Web of Science Citations: 1
Abstract

Amyotrophic lateral sclerosis (ALS) is a fatal neurodegenerative disease affecting upper and lower motoneurons (MNs). The etiology of the disease is still unknown for most patients with sporadic ALS, while in 5-10% of the familial cases, several gene mutations have been linked to the disease. Mutations in the gene encoding Cu, Zn superoxide dismutase (SOD1), reproducing in animal models a pathological scenario similar to that found in ALS patients, have allowed for the identification of mechanisms relevant to the ALS pathogenesis.
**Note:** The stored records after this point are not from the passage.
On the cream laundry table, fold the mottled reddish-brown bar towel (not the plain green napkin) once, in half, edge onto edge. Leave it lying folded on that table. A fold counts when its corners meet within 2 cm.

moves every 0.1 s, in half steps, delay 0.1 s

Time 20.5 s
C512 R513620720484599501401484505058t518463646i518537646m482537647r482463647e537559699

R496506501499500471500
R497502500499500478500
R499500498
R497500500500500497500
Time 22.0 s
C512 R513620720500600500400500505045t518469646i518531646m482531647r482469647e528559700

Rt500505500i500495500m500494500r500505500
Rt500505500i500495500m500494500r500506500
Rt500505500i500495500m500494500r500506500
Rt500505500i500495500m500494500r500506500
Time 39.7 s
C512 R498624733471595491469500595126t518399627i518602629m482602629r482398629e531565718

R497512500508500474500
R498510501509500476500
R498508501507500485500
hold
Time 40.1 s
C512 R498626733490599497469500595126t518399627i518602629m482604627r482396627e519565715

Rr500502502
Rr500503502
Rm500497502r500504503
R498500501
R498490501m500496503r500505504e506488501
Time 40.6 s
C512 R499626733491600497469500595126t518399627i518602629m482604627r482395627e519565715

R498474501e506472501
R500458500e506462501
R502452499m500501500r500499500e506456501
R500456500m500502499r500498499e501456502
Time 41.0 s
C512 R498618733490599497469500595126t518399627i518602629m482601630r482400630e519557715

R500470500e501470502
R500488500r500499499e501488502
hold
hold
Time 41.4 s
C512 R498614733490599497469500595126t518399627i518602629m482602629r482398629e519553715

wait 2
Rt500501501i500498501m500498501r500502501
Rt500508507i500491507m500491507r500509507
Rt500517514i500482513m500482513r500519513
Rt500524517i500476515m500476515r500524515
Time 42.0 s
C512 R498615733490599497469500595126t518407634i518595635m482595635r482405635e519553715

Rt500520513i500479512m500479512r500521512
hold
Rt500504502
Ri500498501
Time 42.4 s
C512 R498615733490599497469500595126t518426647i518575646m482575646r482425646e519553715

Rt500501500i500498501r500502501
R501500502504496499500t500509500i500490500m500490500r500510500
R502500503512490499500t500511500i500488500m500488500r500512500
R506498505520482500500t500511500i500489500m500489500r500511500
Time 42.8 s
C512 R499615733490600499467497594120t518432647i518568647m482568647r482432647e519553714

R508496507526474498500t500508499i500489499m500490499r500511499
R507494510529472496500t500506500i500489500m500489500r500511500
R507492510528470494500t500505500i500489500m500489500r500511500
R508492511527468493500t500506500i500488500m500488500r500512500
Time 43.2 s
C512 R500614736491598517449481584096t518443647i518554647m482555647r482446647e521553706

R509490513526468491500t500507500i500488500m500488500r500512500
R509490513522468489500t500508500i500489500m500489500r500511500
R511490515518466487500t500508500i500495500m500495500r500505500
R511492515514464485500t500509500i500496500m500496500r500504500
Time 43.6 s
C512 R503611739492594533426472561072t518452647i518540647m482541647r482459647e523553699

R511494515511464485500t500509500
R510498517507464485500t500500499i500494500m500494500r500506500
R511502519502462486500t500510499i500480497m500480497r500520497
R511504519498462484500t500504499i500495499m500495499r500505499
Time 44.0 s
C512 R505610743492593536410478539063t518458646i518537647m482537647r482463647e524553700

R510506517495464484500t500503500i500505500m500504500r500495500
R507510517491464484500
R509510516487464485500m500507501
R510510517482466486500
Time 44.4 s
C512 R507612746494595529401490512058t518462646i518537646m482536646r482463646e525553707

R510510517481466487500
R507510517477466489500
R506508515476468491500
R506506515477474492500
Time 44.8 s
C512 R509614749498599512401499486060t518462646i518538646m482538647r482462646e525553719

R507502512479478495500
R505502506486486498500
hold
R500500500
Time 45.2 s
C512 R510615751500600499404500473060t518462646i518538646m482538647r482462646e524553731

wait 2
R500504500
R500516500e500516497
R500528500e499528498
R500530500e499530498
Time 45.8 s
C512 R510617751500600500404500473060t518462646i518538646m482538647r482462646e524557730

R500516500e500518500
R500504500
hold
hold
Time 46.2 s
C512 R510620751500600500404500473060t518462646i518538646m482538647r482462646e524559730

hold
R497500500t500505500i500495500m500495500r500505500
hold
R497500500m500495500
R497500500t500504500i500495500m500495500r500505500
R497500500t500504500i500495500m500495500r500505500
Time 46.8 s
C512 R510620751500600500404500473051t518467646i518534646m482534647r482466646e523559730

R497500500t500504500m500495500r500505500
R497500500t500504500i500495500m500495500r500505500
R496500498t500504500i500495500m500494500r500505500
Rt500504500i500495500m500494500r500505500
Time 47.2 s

Among them, neuroinflammation mediated by glial cells and systemic immune activation play a key role in the progression of the disease, through mechanisms that can be either neuroprotective or neurodetrimental depending on the type of cells and the MN compartment involved. In this review, we will examine and discuss the involvement of major histocompatibility complex class I (MHCI) in ALS concerning its function in the adaptive immunity and its role in modulating the neural plasticity in the central and peripheral nervous system. The evidence indicates that the overexpression of MHCI into MNs protect them from astrocytes' toxicity in the central nervous system (CNS) and promote the removal of degenerating motor axons accelerating collateral reinnervation of muscles. (AU)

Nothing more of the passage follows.